- Jennifer Middleton, MD, MPH
The current issue of AFP includes the "Top POEMS of 2017 Consistent with the Choosing Wisely Guidelines," an annual round-up of practice-changing studies for family physicians from the last year. 14 POEMs are described in detail (along with 7 more in eTable A). 3 of these practice changers deal with common outpatient infections: oral corticosteroids don't help acute wheezing in adults without asthma, tympanostomy tubes don't improve hearing outcomes in children with recurrent acute otitis media (AOM) or chronic otitis media with effusion (OME), and adding trimethoprim/sulfamethoxale (TMP/SMX) to cephalexin doesn't improve outcomes for adolescents and adults with uncomplicated cellulitis.

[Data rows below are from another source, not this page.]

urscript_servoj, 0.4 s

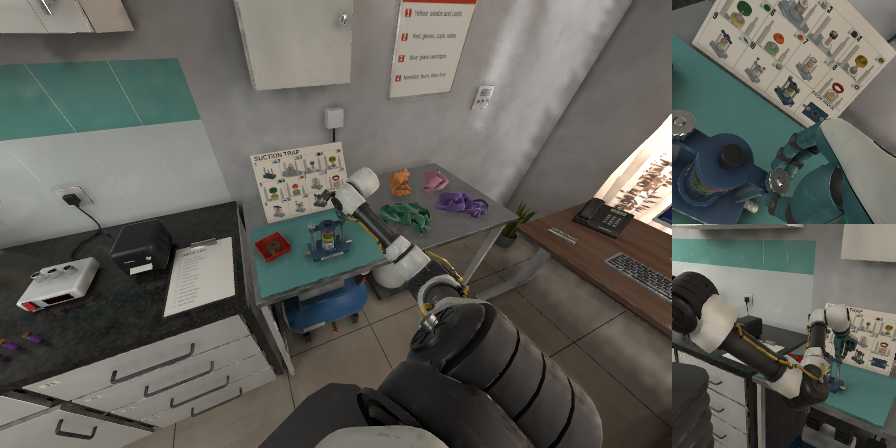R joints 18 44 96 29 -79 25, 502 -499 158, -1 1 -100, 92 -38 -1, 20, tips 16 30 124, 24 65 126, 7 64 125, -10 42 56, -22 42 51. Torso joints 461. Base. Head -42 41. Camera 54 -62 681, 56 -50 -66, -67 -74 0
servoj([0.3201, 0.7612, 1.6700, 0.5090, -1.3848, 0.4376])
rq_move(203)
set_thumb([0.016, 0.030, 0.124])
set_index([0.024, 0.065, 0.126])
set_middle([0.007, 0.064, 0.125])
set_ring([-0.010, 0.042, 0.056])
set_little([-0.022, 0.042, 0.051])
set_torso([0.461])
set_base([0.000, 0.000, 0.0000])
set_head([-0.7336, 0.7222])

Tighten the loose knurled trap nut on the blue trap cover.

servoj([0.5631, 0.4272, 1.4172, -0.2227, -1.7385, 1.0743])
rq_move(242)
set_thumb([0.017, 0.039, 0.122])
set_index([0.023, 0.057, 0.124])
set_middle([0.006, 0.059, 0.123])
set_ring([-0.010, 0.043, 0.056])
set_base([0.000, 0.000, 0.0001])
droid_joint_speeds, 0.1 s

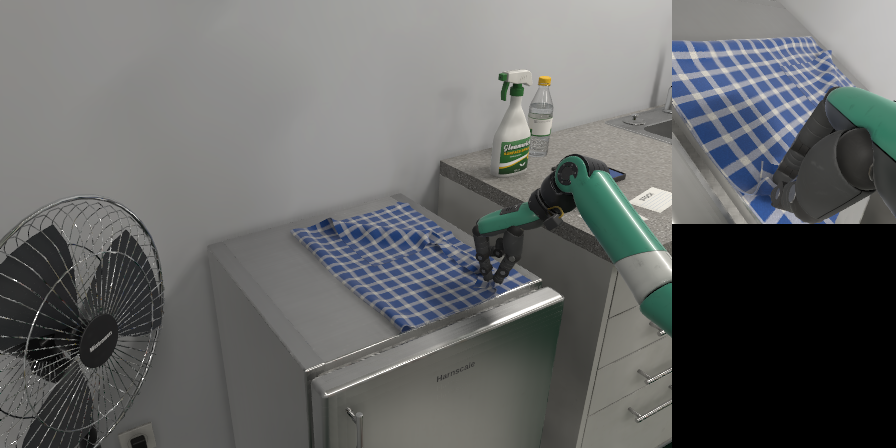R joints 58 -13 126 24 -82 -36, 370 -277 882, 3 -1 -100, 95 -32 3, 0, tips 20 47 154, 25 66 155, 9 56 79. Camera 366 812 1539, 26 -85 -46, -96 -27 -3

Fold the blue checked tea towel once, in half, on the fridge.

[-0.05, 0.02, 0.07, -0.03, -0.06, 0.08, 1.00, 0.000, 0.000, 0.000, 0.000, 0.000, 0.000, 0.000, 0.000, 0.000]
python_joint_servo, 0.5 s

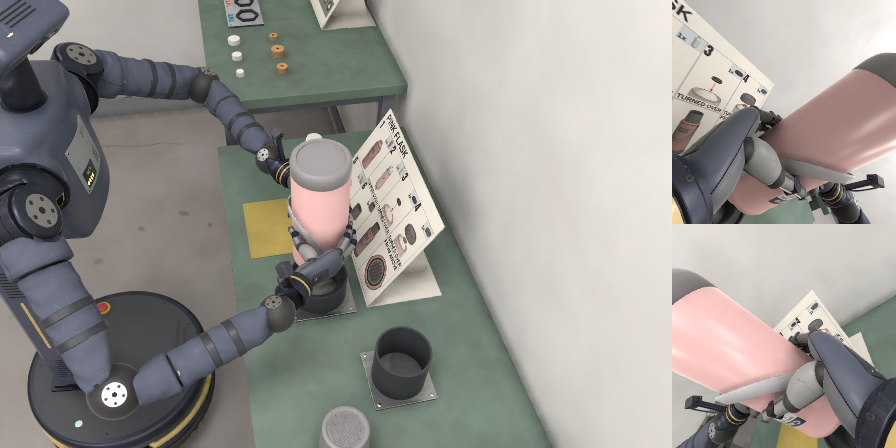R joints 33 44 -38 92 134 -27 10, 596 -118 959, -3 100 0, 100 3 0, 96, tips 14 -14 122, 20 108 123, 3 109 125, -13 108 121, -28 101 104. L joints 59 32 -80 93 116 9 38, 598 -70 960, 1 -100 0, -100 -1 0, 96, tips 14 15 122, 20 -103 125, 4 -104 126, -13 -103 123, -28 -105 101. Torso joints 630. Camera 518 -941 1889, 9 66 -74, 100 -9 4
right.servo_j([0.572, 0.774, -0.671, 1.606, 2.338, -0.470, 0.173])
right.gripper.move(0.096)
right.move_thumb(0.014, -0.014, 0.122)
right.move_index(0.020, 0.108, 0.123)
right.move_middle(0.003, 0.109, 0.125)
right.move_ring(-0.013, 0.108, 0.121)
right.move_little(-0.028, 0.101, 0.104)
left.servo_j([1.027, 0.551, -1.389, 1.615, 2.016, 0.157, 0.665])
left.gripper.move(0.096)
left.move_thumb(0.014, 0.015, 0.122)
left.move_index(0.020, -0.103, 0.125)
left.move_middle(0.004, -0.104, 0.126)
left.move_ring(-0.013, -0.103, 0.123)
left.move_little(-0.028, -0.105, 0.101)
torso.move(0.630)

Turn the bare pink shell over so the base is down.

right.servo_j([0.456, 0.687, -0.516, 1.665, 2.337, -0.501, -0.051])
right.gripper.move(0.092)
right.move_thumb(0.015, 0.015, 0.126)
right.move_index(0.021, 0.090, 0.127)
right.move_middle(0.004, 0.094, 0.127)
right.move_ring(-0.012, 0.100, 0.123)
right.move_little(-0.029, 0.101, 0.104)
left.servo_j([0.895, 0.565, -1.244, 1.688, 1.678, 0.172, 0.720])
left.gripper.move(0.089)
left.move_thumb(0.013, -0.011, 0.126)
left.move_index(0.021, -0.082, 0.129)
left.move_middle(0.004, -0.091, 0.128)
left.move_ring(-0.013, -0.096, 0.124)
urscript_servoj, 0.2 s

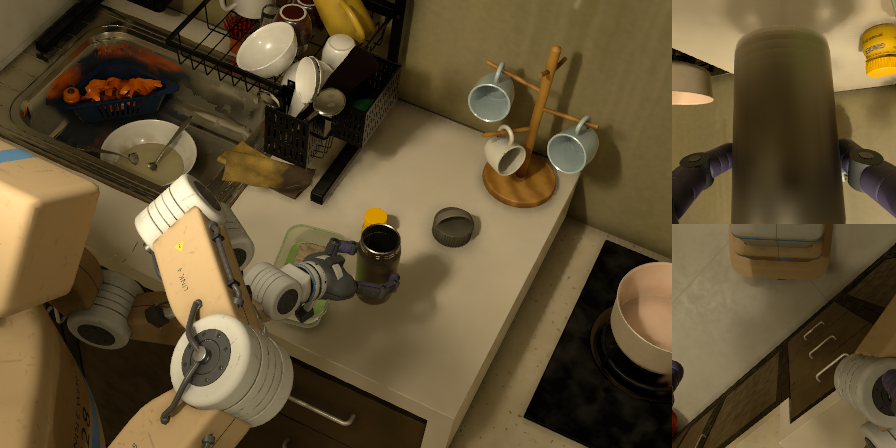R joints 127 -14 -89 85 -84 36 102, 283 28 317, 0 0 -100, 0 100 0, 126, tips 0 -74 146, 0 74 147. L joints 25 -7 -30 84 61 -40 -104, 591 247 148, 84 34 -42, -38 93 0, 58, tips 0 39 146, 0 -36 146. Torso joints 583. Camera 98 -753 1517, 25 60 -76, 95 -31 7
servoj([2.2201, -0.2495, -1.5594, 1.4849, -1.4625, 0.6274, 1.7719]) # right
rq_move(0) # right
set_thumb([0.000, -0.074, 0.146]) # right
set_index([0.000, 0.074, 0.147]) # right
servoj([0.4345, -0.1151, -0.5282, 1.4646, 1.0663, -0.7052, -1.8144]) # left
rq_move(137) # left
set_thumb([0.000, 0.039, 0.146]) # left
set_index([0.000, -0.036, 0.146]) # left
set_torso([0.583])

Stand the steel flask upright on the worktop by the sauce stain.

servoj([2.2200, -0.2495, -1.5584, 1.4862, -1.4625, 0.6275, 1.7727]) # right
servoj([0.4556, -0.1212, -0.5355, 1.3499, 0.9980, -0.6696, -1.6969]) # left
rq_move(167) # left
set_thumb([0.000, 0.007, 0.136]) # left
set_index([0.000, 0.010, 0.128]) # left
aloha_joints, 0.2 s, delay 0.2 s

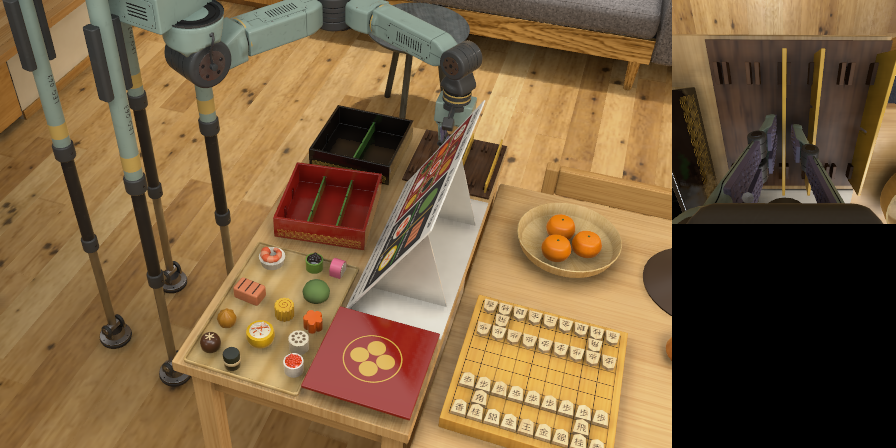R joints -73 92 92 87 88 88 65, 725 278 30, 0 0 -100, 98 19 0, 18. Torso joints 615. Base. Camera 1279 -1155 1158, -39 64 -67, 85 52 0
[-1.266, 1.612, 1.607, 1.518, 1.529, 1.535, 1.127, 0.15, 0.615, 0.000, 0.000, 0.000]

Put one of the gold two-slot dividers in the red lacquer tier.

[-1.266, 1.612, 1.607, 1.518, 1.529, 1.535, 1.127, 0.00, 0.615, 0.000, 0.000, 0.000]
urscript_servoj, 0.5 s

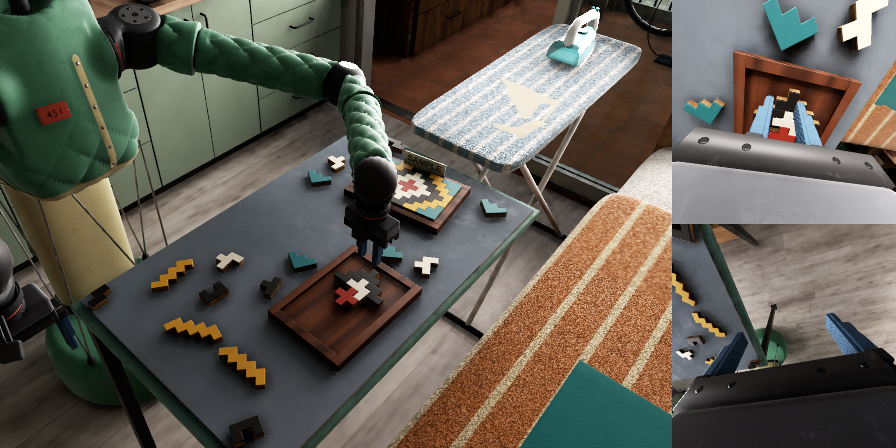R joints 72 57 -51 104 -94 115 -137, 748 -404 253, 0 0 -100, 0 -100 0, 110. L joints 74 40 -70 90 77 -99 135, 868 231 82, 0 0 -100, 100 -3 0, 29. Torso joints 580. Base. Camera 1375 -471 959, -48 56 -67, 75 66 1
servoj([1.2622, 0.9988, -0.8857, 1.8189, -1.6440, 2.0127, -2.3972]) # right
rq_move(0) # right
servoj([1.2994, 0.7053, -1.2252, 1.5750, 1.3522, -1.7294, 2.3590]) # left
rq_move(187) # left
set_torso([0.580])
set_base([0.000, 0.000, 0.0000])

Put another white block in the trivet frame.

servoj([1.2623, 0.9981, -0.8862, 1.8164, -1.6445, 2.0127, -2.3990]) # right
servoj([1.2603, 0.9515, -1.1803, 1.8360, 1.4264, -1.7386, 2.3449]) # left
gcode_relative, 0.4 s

The authors of the first study discuss the desirability of avoiding antibiotics for viral lower respiratory tract infections (LRTI), and having an alternative to offer patients may help decrease unnecessary antibiotic prescriptions. Unfortunately, 5 days of prednisolone did not improve the duration or severity of cough or wheezing compared to placebo in this multi-center, randomized controlled trial (RCT) of 401 adults without asthma in the United Kingdom. For now, conservative measures such as rest, fluids, honey (in children over 1 year of age), and antitussives (only in patients older than 6 years) will have to suffice for patients with LRTI as reviewed in this 2010 AFP article on "Diagnosis and Treatment of Acute Bronchitis."
A meta-analysis of 18 RCTs found no difference in hearing after tympanostomy tube placement in children with either recurrent AOM or chronic OME after 12-24 months with age-matched controls. Nearly 7% of US children have had tympanostomy tubes placed, making it the most common ambulatory surgery performed on children in the US at a mean cost of $769 per surgery. That's a lot of parental concern, patient discomfort, and expense for a procedure that's not improving outcomes. This AFP Clinical Evidence Handbook article reminds us that, without antibiotics, AOM symptoms resolve in 80% of children within 3 days. Searching AFP by the keyword "otitis" yields several other useful review articles.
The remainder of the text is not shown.